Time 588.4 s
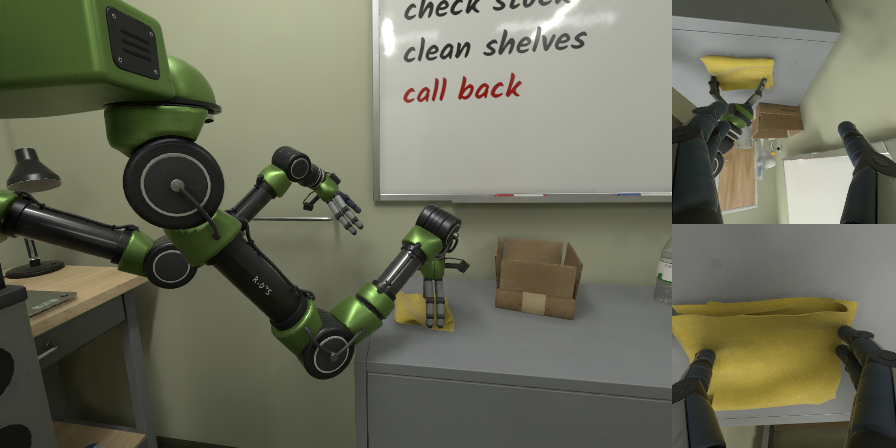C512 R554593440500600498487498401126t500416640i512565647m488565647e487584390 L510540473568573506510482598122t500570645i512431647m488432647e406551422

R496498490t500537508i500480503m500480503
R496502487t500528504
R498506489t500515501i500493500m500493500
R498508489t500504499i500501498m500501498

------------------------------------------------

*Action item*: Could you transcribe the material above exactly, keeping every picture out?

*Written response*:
Time 588.4 s
C512 R554593440500600498487498401126t500416640i512565647m488565647e487584390 L510540473568573506510482598122t500570645i512431647m488432647e406551422

R496498490t500537508i500480503m500480503
R496502487t500528504
R498506489t500515501i500493500m500493500
R498508489t500504499i500501498m500501498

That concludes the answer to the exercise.